The Module Gradient Descent Algorithm via L₂ Regularization for Wavelet Neural Networks

Although wavelet neural networks (WNNs) combine the expressive capability of neural models with multiscale localization, there are currently few theoretical guarantees for their training. We investigate the weight decay (L2 regularization) optimization dynamics of gradient descent (GD) for WNNs. Using explicit rates controlled by the spectrum of the regularized Gram matrix, we first demonstrate global linear convergence to the unique ridge solution for the feature regime when wavelet atoms are fixed and only the linear head is trained. Second, for fully trainable WNNs, we demonstrate linear rates in regions satisfying a Polyak–Łojasiewicz inequality and establish convergence of GD to stationary locations under standard smoothness and boundedness of wavelet parameters; weight decay enlarges these regions by suppressing flat directions.
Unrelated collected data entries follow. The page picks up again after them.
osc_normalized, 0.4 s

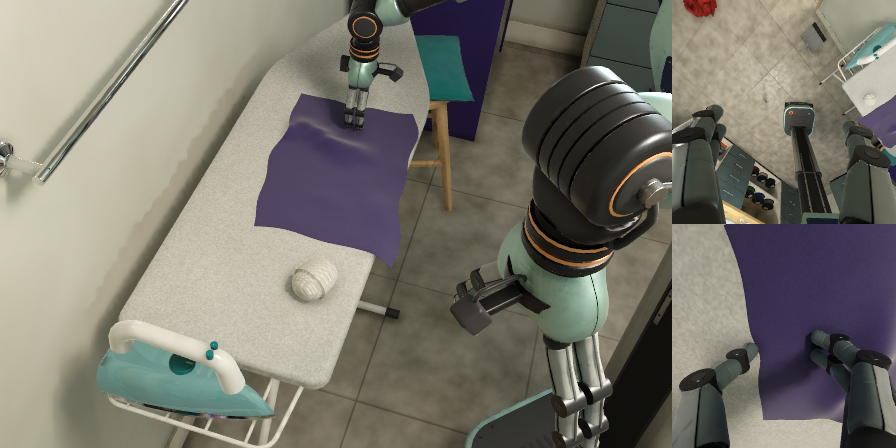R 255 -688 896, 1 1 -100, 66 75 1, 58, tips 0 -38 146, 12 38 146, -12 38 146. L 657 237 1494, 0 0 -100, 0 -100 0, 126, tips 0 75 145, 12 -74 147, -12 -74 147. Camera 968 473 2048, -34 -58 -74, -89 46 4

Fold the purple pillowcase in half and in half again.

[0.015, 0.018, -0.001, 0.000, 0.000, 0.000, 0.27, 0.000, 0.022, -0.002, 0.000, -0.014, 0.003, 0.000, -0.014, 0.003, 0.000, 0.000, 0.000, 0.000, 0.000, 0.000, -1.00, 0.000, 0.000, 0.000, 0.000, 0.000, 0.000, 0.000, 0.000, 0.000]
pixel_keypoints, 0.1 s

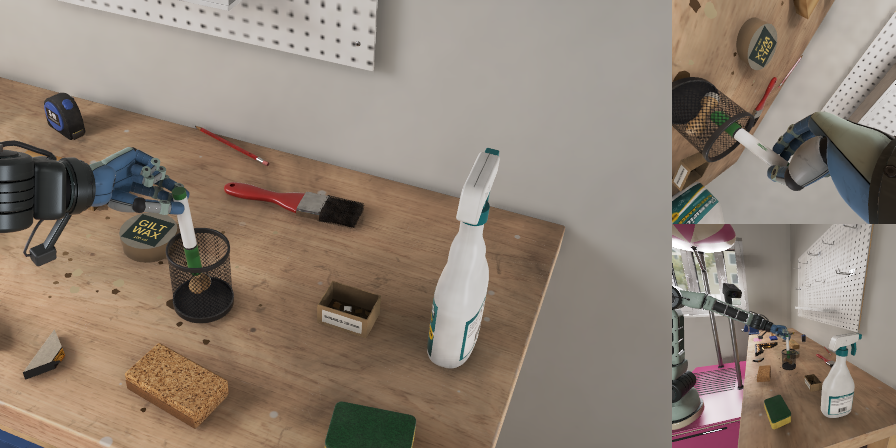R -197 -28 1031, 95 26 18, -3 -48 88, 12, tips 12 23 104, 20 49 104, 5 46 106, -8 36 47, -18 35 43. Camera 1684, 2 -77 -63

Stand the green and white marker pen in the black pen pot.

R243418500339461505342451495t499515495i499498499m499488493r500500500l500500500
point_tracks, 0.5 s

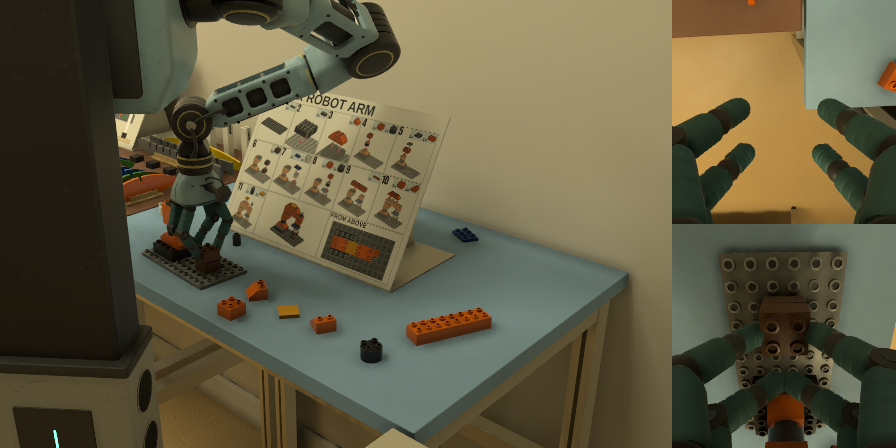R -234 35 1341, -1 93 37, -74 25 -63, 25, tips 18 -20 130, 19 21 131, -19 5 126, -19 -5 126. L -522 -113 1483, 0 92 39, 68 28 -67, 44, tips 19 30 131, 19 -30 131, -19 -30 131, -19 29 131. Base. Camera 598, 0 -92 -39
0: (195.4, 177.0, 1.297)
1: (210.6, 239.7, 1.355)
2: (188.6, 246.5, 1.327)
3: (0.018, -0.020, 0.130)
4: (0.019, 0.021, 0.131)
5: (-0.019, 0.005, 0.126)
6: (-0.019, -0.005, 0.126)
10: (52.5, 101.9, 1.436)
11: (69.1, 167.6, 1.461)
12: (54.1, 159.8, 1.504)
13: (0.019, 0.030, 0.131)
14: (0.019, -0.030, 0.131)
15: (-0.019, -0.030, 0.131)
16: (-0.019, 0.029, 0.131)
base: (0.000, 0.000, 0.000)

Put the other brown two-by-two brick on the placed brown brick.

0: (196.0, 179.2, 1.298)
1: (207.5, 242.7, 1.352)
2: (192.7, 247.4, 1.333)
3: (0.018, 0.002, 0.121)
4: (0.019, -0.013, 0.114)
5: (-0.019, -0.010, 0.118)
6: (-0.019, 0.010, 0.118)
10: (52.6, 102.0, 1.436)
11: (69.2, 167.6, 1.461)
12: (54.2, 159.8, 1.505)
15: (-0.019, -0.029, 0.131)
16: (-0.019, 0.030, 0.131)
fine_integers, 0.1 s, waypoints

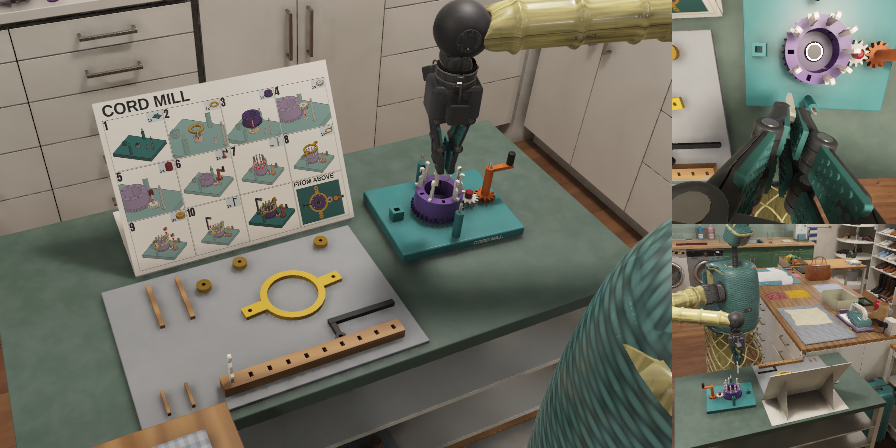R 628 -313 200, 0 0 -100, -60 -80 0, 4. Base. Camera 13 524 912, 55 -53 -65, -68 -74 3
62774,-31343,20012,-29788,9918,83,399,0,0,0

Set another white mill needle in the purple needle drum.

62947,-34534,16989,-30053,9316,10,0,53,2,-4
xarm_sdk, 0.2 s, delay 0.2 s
Third, we characterize the implicit bias in the over-parameterized (NTK) regime: GD converges to the minimum-RKHS-norm interpolant associated with the WNN kernel with L2. In addition to an assessment process on synthetic regression, denoising, and ablations across λ and stepsize, we supplement the theory with useful recommendations on initialization, stepsize schedules, and regularization scales. Together, our findings give a principled prescription for dependable training that has broad applicability to signal processing applications and shed light on when and why L2-regularized GD is stable and quick for WNNs.